CU Members in 3 States Approve the New Year’s First Mergers

The special meetings occurred on Jan. 4 in Pennsylvania, Minnesota and Colorado.

Credit/AdobeStock

The New Year’s first mergers have been approved by their members in Pennsylvania, Minnesota and Colorado.

On Jan. 4, members of the $59.4 million Parkview Community Federal Credit Union in McKeesport, Pa., approved its consolidation with the $1.8 billion Clearview Federal Credit Union in Moon Township, Pa., PCFCU President/CEO Gina M. Tatkus said.

“A crucial reason for our merger is due to a forced core data processing conversion and lack of employees to manage the process,” PCFCU said in its merger documents. “It has become increasingly difficult to offer the products and services our membership needs and has come to expect due to the current state of the industry and not being able to replace retiring or departing employees. Partnering with a large, successful organization like Clearview will increase resources to deliver more value to PCFCU members along with the same personalized service we have always provided.”

Clearview’s 380 employees manage 20 locations and serve nearly 120,000 members.

Although PCFCU’s 14 employees will continue to work at Clearview, Tatkus has decided not to continue her employment. According to her executive employment agreement, Tatkus is entitled to a severance payment of $366,658, PCFCU’s merger documents showed.

After the merger is finalized on July 1, PCFCU’s two branches will remain open.

Chartered in 1935, PCFCU served nearly 8,000 members.

Members of the $91.3 million Star Choice Credit Union in Bloomington, Minn., voted on Jan. 4 in favor of consolidating with the $292 million Sharepoint Credit Union, also based in Bloomington.

Current SharePoint President/CEO Phillip Kopischke will continue in his position and current Star Choice President CEO Scott Olson will become SharePoint’s EVP over integration and asset/liability management, Star Choice said in a statement on its website.

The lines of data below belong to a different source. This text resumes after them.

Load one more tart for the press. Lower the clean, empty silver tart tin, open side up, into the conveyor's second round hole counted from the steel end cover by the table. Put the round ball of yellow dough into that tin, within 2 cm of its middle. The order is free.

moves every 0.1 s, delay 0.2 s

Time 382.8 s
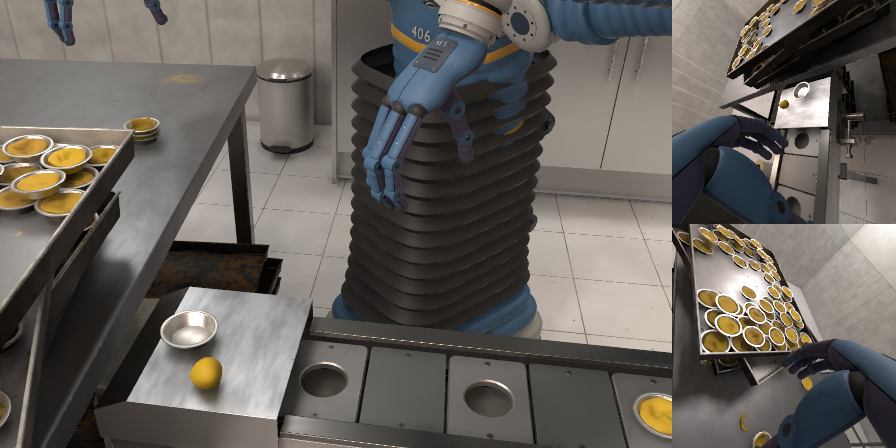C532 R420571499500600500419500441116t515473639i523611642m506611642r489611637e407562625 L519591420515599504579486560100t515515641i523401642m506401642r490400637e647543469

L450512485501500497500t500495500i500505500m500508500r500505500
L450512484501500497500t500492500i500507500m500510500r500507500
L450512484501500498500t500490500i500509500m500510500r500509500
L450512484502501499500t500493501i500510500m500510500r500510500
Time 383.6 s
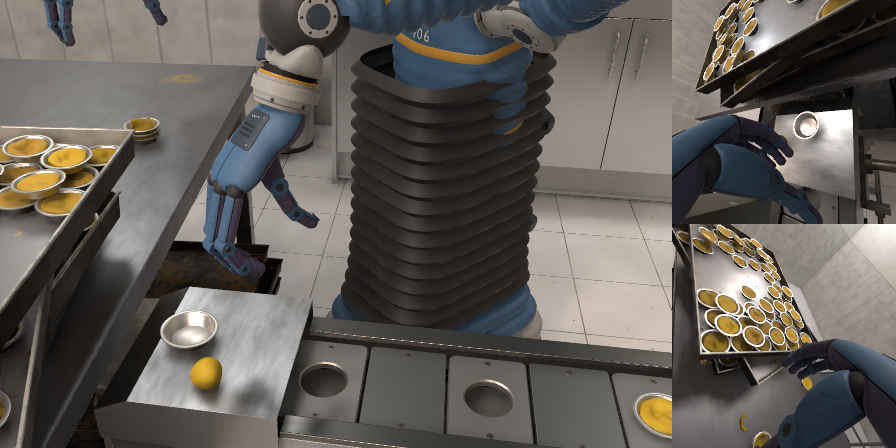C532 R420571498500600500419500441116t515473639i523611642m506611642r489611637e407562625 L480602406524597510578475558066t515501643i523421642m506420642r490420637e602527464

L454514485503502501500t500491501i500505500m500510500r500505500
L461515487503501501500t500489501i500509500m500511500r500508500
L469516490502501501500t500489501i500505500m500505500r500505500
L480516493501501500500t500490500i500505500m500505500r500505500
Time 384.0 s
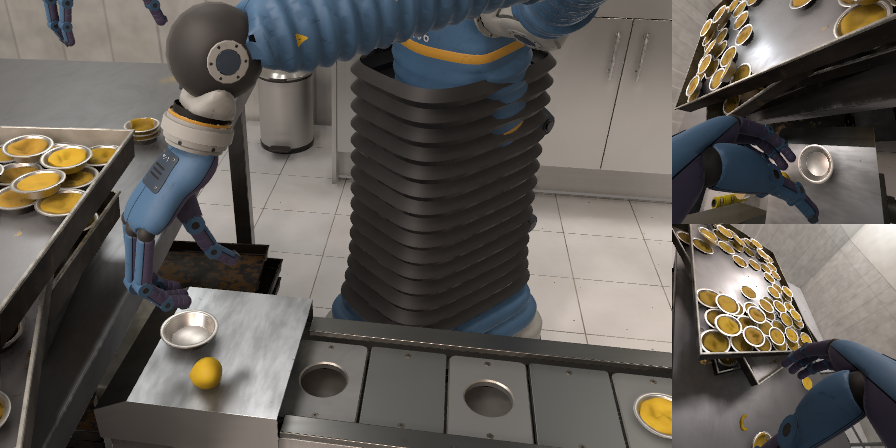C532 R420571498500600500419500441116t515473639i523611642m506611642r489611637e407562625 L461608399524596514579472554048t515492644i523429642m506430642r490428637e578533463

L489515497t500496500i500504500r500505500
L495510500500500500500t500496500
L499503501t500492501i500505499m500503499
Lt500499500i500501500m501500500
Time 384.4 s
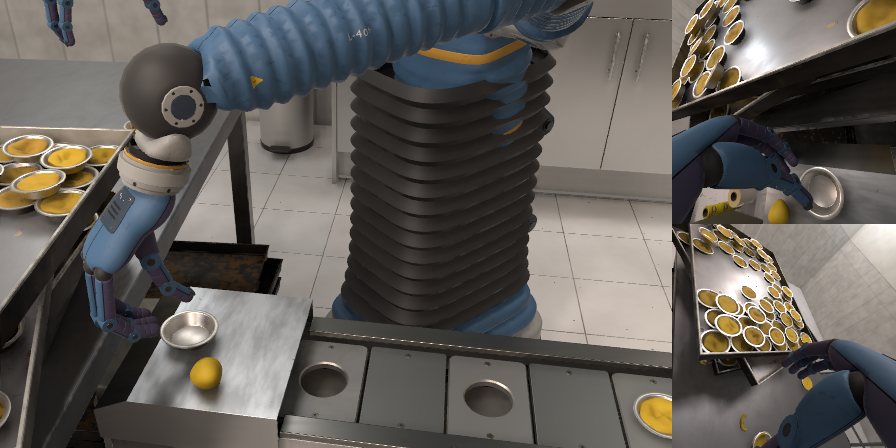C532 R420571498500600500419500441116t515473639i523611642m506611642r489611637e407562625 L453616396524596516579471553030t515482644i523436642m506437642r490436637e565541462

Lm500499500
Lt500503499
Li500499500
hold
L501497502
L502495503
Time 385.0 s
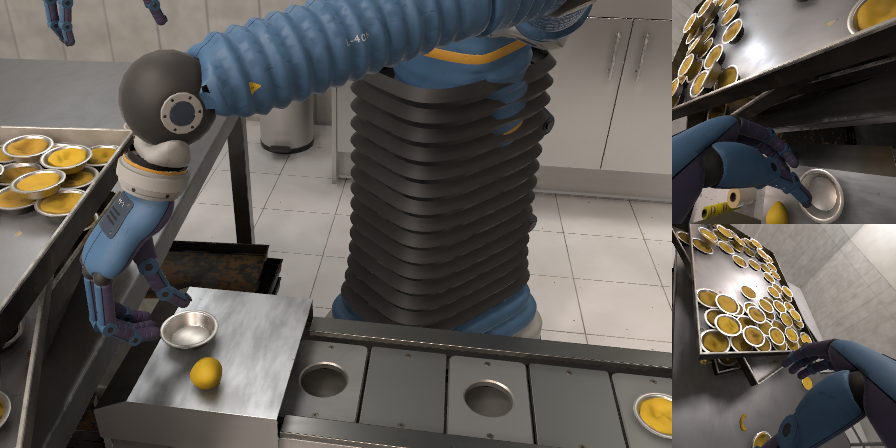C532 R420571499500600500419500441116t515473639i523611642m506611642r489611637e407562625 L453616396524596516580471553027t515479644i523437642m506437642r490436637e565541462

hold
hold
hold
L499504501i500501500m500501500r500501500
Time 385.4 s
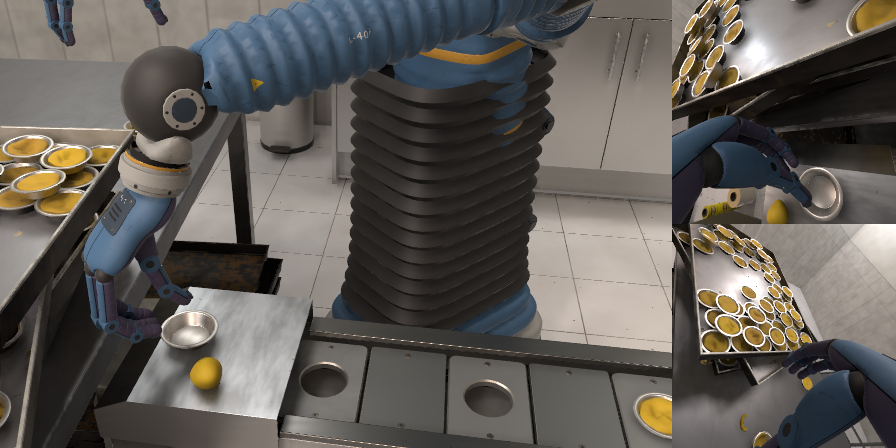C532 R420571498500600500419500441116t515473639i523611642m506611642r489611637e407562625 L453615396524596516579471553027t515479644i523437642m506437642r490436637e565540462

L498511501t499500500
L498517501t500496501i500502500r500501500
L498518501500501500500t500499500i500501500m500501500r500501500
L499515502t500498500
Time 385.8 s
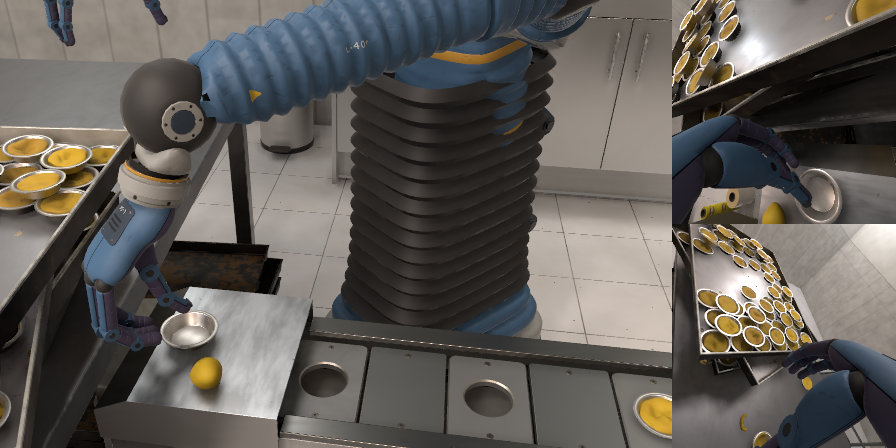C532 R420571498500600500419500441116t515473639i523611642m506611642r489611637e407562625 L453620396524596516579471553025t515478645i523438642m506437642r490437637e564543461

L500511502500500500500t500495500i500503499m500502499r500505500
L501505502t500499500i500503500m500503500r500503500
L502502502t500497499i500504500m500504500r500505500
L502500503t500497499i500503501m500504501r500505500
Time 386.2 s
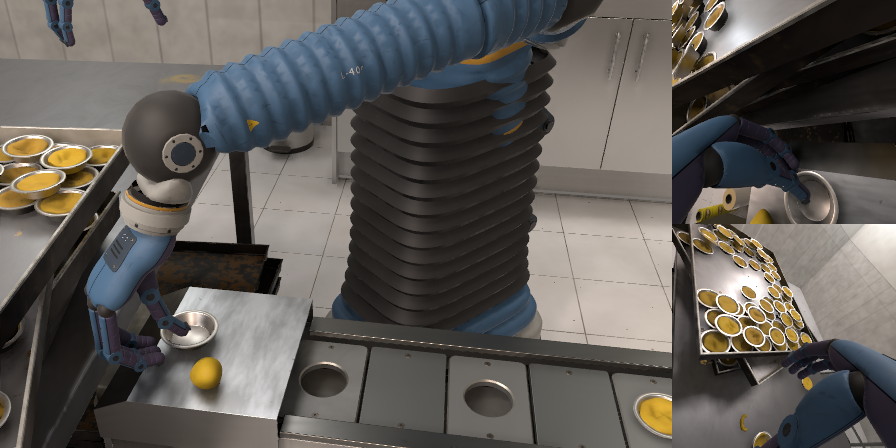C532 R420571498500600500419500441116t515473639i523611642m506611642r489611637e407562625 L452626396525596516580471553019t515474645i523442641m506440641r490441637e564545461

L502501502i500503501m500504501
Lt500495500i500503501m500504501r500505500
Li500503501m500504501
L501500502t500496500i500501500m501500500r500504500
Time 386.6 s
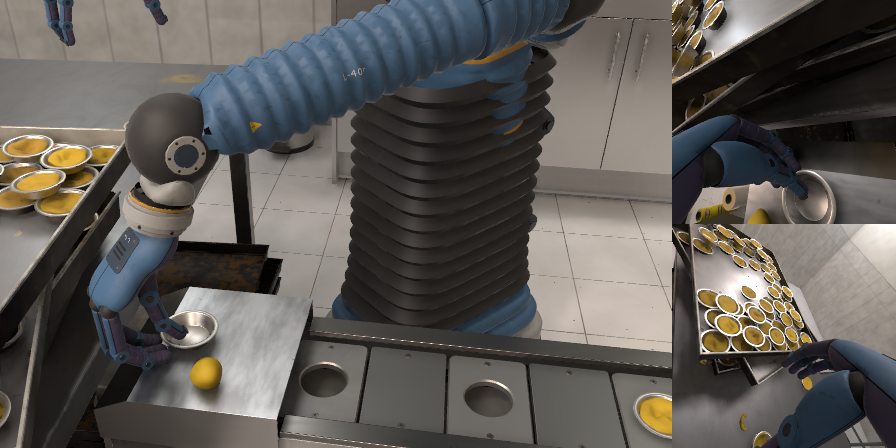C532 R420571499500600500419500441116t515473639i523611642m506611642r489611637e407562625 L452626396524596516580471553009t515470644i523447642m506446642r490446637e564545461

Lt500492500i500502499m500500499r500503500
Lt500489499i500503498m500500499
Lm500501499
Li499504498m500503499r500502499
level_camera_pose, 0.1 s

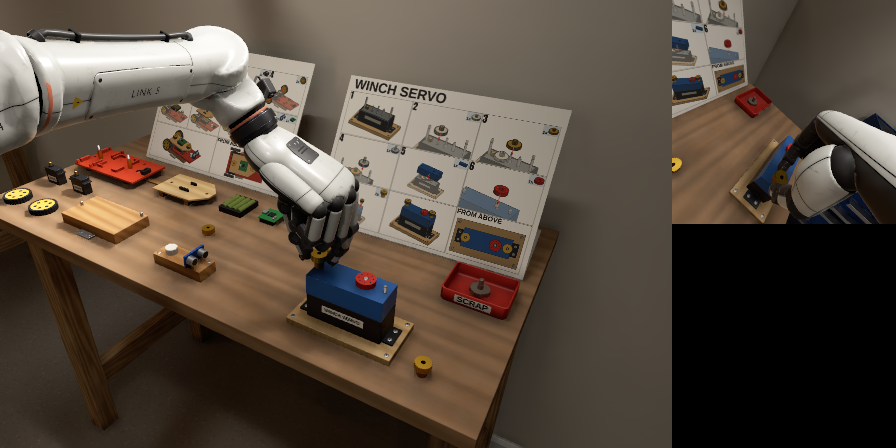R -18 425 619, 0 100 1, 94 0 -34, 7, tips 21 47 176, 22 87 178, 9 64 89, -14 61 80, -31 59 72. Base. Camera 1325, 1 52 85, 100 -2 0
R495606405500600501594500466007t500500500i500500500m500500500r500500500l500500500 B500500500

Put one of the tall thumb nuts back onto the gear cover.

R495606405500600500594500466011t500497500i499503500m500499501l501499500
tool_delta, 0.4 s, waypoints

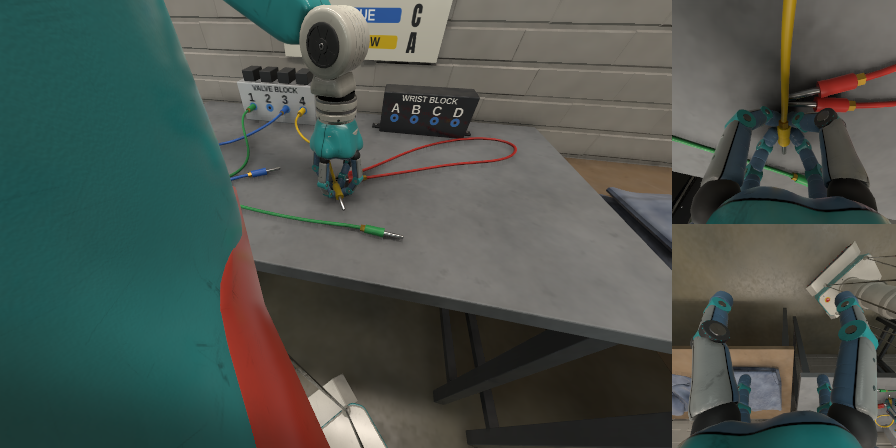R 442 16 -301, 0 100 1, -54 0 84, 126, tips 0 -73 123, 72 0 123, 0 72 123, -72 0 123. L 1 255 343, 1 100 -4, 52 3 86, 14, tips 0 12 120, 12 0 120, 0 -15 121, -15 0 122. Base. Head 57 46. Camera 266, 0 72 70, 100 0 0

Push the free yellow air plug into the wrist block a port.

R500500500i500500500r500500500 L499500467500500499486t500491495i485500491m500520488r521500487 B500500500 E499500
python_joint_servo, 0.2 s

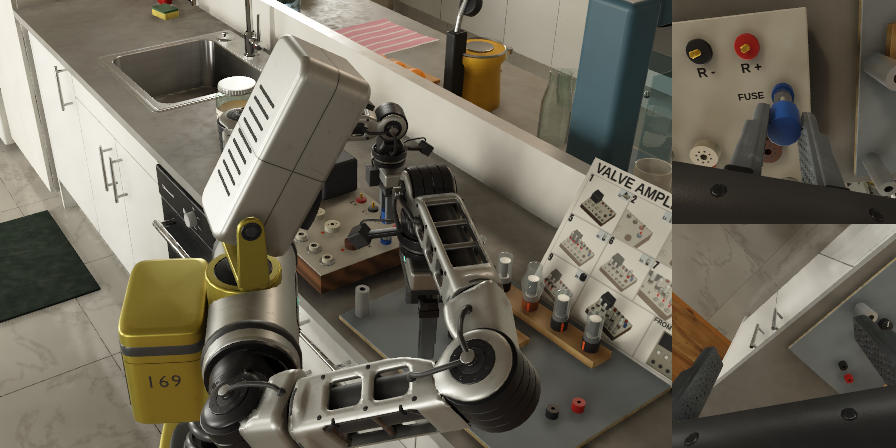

“Despite operating as a profitable credit union, Star Choice Credit Union has recognized the challenges of continuing as a standalone financial institution given the rising interest rate environment and its relatively low capital position,” Star Choice said in its merger documents. “Together, the merged credit unions will be able to provide a wider range of products and services to serve their members. Additionally, the merged credit unions will achieve economies of scale, which will permit it to better compete in the increasingly competitive financial services industry. Lastly, the two institutions share similar cultures and business structure, as both are true ‘natural person’ credit unions.”

Sharepoint’s 60 employees operate six locations and serve 21,287 members.

There are no merger-related financial arrangements for the credit union’s five most highly compensated employees, according to Star Choice’s merger documents.

Chartered in 1931, Star Choice’s 16 employees operated a branch and served more than 6,000 employees.

The consolidation is scheduled to close on March 4.

Members of the $4.5 million Otero County Teachers Federal Credit Union in La Junta, Colo., on Jan. 4 approved its merger with the $42.5 million Fellowship Credit Union in Lamar, Colo., OCTFCU President/CEO A. Diane Payne said.

The credit union said in its merger documents that the consolidation is in the best interest of its 854 members because they will have access to additional services, competitive loan and share products, and more branches.

OCTFCU’s two employees operate one branch. Fellowship runs four branches and serves more than 6,000 members.

There are no merger-related financial arrangements, according to OCTFCU’s merger documents.

OCTFCU was chartered in 1956.

In addition to these three mergers, 21 proposed consolidations will be considered by members at their special meetings scheduled for the rest of January, February and through mid-March, as of Jan. 9, according to the NCUA.